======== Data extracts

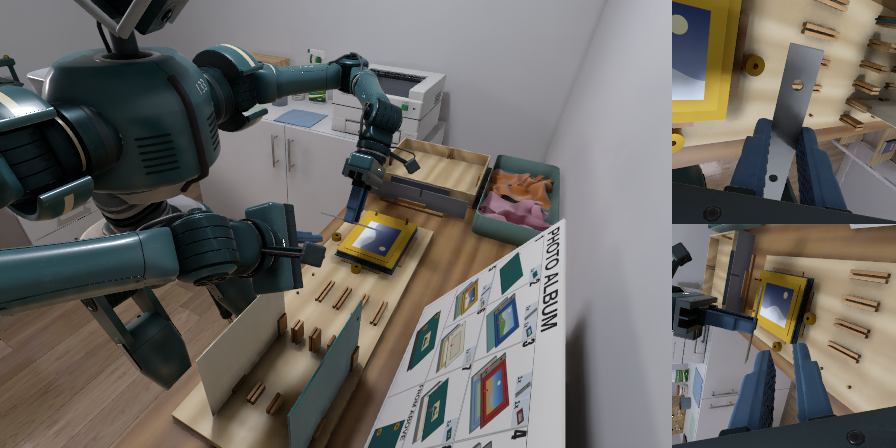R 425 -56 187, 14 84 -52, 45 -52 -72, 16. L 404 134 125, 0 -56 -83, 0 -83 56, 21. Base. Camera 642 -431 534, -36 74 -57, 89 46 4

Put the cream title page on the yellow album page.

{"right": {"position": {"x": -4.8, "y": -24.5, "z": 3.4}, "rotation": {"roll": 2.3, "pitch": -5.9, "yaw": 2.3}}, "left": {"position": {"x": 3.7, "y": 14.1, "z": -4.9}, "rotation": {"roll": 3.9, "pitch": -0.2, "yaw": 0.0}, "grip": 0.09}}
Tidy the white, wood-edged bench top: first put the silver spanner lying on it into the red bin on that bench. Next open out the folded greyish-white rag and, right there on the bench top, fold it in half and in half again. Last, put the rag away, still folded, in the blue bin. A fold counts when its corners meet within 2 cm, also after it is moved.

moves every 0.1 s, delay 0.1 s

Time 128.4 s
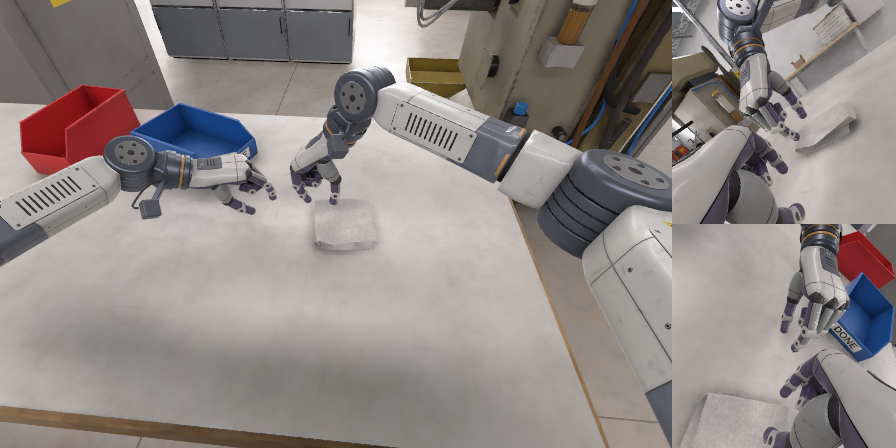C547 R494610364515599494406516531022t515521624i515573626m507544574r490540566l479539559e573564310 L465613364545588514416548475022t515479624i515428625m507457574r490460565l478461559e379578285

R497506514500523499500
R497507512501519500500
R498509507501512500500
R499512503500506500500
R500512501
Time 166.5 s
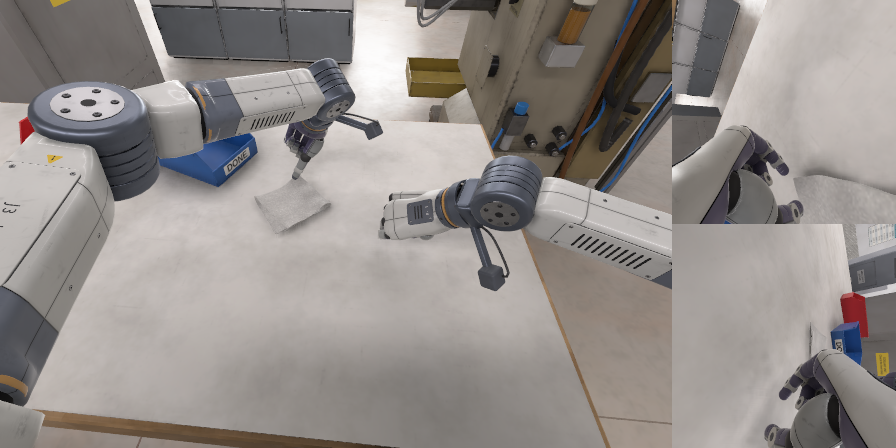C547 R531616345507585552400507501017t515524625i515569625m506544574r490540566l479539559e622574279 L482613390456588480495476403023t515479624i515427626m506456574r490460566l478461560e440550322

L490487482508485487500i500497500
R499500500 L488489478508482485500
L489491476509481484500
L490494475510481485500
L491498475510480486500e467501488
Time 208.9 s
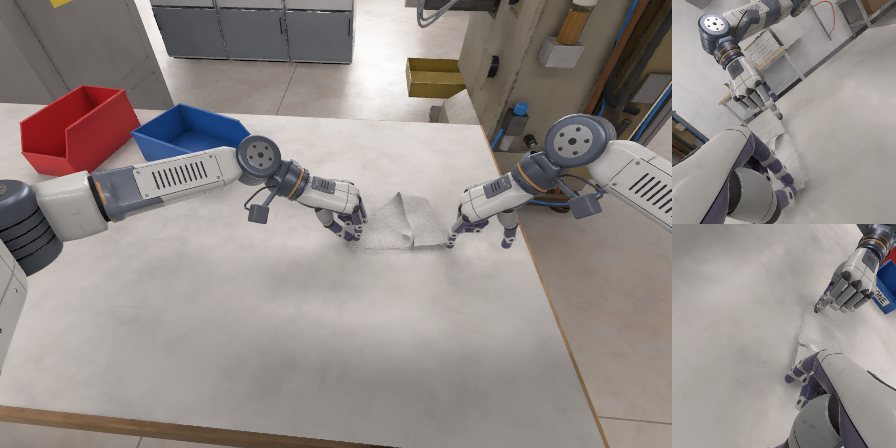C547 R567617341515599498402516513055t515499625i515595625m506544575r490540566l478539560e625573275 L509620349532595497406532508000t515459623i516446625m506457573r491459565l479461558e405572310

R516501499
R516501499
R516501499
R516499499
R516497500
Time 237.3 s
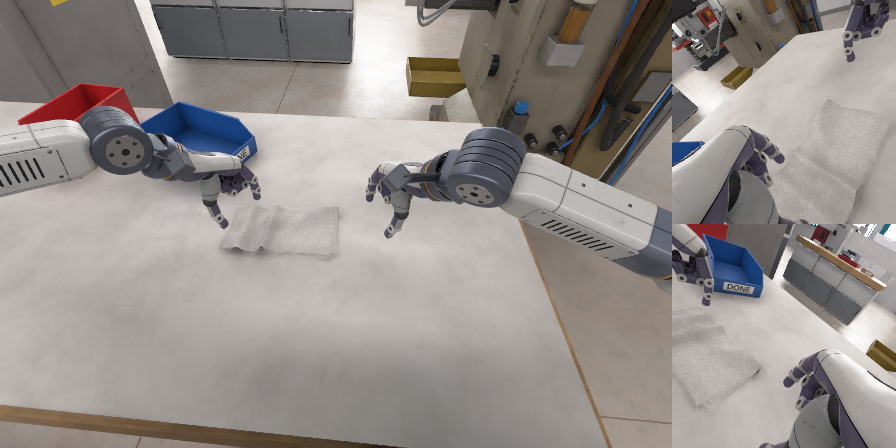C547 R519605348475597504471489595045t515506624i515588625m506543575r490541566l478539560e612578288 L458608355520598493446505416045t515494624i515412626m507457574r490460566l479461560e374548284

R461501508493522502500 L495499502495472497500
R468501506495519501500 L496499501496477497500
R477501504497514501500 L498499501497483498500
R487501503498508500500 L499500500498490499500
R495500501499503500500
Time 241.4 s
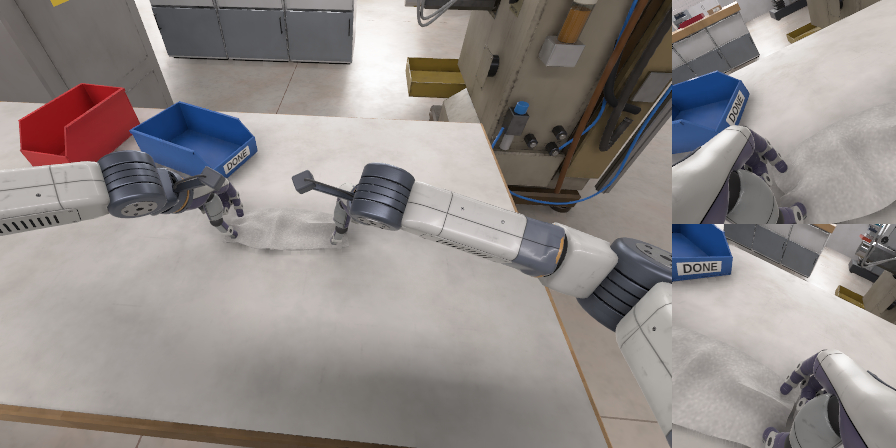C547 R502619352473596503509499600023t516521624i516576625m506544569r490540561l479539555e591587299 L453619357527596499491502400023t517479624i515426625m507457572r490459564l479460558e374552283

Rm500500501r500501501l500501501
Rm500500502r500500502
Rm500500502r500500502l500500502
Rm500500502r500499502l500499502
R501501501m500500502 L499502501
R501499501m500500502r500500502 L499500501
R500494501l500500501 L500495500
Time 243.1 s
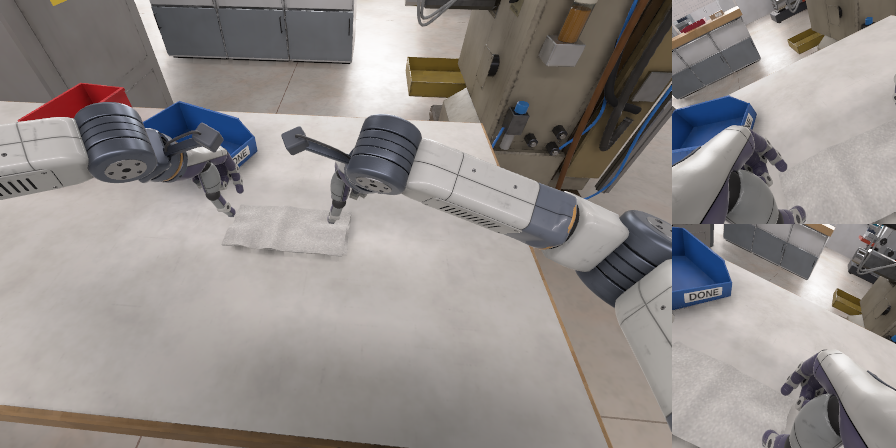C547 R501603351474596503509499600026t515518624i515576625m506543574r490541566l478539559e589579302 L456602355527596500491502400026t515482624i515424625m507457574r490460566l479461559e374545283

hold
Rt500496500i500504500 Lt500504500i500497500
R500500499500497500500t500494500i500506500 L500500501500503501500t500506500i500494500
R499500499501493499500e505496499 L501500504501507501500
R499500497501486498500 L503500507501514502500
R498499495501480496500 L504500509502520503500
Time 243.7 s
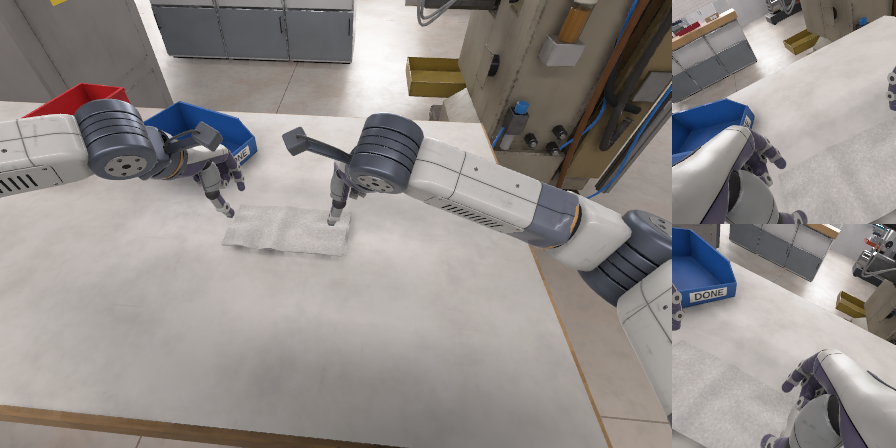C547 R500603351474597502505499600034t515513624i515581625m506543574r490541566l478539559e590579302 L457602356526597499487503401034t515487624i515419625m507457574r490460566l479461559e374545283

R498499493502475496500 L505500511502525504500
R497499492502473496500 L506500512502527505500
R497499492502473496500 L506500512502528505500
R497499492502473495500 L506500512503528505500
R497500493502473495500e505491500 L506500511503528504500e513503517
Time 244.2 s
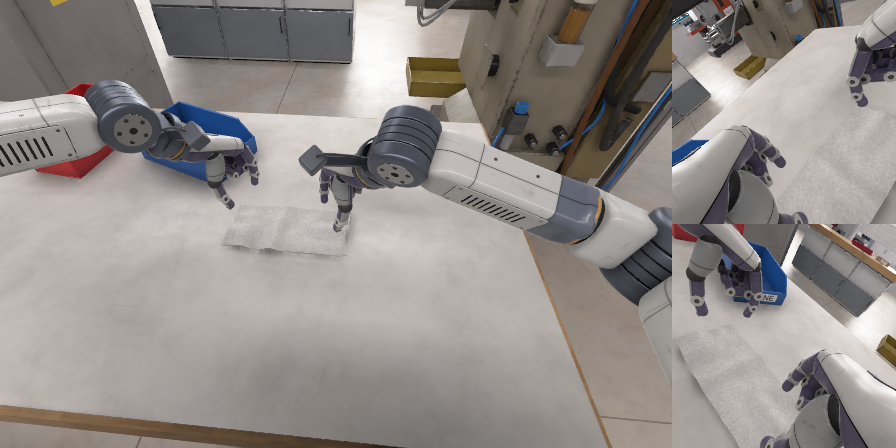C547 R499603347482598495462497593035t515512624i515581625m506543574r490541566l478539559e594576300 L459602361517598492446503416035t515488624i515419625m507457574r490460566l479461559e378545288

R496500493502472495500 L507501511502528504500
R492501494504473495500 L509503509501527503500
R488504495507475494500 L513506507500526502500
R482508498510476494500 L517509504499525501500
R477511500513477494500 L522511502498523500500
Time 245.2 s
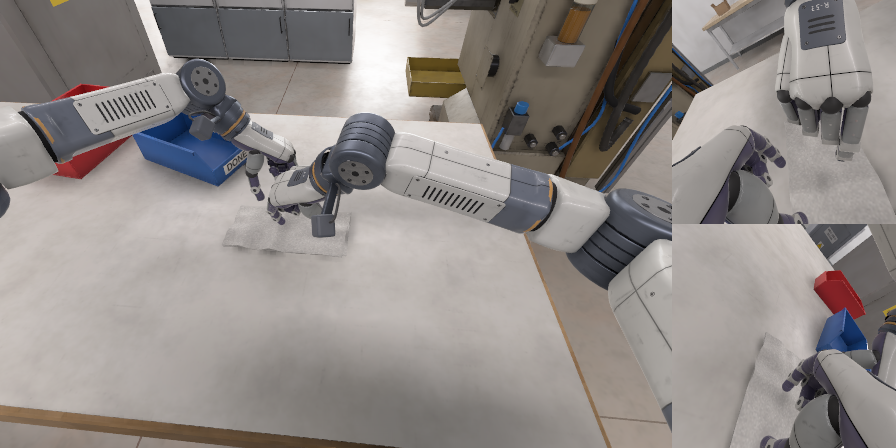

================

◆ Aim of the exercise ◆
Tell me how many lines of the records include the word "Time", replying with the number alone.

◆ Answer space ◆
9